To address spatial proximity, use Jmol and/or Proteopedia to locate the region of interest (by selecting, for instance, the domain known to contain the catalytic active site); if you're lucky, you can even find the structure of your enzyme bound to its substrate in PD B. You can then identify nearby residues in the structure visually, or if you prefer, measure interatomic distances by double- clicking individual atoms (the Jmol cursor changes from a pointer to a cross).

When proteins bind ligands, inhibitors, or other macromolecules, they invariably change shape. Often, structures are available showing both forms of the protein (with and without ligand). The question is, how can you visualize what's happening at the structural level?

Sussman recommends using the Yale Morph server, which takes two (or more) structure files and calculates "a plausible or semi-plausible pathway" between them, according to the site's documentation.

The resulting files may be viewed directly on the Morph site using Jmol (e.g., myosin: viewed directly) or uploaded to Proteopedia for further annotation. One example illustrates the predicted conformational change that occurs as the influenza virus M2 proton channel switches from an "open" state to "closed"; another shows the conformational change in HIV-1 protease that occurs upon binding to the antiviral drug Saquinavir.

"I think this is one of the most important features of looking at structures," Sussman says. "Your eye can see things much more easily if you see the change than by looking at two different static pictures."

Sometimes, when groups solve the same structure using different methods, they arrive at slightly different answers. Which is correct? The answer, says Dorothee Kern, professor of biochemistry and an HHMI Investigator at Brandeis University, is: both.

Proteins, Kern notes, don't adopt a single conformation. Instead, they interconvert between many structures, spending different lengths of time at each one and sampling what NMR spectroscopists call the "energy landscape." X-ray crystallography will capture whichever segment of that landscape crystallizes, whereas traditional NMR will tend to see the structures the protein adopts most frequently. Rarely, however, will either of these methods capture the entirety of the landscape.

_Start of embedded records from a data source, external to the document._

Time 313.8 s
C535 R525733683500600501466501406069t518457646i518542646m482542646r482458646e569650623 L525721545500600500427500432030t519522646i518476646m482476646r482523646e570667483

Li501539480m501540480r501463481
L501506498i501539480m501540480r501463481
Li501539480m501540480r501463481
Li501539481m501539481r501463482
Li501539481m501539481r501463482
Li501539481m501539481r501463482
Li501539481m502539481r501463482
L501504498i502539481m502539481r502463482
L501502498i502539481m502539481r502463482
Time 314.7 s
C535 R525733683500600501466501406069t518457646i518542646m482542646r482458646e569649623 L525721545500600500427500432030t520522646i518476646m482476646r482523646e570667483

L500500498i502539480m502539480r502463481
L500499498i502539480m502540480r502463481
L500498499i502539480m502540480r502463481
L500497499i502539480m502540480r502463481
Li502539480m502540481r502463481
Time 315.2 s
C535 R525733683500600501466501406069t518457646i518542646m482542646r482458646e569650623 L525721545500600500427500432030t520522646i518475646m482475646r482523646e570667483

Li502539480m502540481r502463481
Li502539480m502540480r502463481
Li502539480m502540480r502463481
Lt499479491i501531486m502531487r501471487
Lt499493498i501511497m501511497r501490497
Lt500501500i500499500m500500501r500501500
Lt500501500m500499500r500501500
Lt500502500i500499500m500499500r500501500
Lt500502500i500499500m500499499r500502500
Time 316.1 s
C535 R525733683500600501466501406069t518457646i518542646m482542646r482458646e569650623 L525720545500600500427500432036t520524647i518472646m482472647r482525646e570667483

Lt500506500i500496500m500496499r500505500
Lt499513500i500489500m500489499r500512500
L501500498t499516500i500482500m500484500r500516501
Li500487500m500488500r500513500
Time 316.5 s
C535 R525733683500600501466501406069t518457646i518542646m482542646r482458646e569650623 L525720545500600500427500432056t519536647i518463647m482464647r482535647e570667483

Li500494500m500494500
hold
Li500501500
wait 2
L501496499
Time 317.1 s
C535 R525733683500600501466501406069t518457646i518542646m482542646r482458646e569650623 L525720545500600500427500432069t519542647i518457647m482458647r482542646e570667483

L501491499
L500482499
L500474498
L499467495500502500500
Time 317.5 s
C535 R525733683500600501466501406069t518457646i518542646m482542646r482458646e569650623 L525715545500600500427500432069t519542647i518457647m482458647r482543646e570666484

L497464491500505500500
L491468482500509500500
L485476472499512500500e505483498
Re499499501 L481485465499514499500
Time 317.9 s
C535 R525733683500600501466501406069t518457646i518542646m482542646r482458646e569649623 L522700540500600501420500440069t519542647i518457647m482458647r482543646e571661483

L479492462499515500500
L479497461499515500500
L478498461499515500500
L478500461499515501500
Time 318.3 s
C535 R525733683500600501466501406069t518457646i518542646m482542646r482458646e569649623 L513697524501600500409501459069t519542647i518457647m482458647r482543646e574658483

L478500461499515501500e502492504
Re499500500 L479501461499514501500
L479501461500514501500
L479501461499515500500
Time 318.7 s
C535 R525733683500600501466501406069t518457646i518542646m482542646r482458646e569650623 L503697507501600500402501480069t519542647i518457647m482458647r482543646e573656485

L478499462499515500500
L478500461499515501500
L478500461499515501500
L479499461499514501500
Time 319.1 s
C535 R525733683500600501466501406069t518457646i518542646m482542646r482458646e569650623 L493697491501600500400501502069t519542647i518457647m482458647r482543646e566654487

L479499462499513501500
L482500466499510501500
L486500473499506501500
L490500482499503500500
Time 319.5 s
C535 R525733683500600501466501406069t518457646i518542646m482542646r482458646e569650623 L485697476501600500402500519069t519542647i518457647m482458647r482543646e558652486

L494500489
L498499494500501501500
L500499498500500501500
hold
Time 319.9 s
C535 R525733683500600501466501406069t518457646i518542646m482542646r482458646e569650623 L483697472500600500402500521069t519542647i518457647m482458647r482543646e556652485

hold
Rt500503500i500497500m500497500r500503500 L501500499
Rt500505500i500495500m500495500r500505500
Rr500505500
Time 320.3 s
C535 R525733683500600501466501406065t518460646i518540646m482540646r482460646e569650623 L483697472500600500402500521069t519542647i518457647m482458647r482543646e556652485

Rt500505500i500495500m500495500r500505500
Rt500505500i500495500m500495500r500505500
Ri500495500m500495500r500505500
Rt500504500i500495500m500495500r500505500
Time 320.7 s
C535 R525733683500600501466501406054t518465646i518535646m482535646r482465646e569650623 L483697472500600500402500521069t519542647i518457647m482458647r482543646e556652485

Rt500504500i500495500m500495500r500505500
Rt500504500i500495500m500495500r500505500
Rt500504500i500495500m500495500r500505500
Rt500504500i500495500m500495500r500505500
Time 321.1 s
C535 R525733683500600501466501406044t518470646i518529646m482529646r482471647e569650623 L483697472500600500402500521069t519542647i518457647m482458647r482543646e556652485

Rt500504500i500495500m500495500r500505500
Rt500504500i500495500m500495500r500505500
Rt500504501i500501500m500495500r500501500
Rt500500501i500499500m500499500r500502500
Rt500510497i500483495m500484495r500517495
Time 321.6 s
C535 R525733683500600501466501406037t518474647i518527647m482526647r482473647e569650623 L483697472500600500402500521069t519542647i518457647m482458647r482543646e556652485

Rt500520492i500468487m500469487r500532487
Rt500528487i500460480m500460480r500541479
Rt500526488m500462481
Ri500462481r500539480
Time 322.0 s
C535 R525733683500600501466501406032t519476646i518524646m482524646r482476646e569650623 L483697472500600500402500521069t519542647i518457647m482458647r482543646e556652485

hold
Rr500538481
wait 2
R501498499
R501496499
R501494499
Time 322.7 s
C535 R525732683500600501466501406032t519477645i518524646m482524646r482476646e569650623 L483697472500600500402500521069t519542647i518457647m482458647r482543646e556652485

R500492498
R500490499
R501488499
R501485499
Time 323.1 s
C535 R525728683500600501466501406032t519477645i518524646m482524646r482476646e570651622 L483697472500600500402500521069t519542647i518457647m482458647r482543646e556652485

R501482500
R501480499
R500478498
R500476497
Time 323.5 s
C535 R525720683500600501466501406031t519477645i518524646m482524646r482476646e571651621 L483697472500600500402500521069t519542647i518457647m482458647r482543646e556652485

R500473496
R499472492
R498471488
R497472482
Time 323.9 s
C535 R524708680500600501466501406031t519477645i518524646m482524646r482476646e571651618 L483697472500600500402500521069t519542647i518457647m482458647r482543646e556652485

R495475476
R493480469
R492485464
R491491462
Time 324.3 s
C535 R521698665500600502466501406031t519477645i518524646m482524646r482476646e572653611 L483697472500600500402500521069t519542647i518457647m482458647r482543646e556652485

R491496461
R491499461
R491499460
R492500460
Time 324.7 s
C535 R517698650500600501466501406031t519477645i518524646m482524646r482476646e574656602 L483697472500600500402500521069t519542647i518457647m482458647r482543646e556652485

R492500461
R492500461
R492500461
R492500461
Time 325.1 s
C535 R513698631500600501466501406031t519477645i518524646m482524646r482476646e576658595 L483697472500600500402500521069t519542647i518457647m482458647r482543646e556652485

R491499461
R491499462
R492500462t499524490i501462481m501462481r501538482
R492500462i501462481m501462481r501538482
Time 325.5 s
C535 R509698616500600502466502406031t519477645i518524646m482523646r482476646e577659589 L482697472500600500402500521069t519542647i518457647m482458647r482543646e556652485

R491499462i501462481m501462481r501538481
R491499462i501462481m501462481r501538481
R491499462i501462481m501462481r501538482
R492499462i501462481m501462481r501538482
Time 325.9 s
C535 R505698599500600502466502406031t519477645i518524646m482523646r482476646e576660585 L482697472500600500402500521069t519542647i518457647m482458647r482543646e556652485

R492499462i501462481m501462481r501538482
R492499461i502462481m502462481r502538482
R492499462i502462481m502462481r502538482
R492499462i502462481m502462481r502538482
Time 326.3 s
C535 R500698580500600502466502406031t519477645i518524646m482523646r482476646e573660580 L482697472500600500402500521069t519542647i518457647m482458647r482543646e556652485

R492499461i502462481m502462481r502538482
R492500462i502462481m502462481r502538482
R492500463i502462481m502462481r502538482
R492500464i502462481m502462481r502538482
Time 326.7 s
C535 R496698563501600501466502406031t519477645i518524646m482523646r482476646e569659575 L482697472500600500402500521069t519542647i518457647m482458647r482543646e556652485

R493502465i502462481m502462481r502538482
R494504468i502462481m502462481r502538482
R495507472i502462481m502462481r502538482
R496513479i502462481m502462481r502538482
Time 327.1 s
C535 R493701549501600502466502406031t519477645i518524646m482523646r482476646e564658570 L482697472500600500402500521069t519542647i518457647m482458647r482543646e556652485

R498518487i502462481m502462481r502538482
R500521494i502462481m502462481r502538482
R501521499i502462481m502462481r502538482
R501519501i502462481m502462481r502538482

Calmodulin, for example, contains two domains separated by a linker. In the crystal structure, Kern says, that linker appears as an alpha helix. But NMR work from Ad Bax's lab at the National Institute of Diabetes and Digestive and Kidney Diseases suggests that, in fact, that helix is only present about 10 percent of the time.

Ultimately, there's nothing you can do in this case but exhort your friendly neighborhood structural biologist for additional conformations. That's not to say that the existing information is useless. Like trying to imagine a Ferrari's performance by seeing one parked in a garage, "A structure is a starting point," Kerr explains. "This is just one little piece of information, but it is not the ultimate answer, it is just one state out of many. And it doesn't stay in that one configuration— if it only stayed in one configuration, it would not perform function."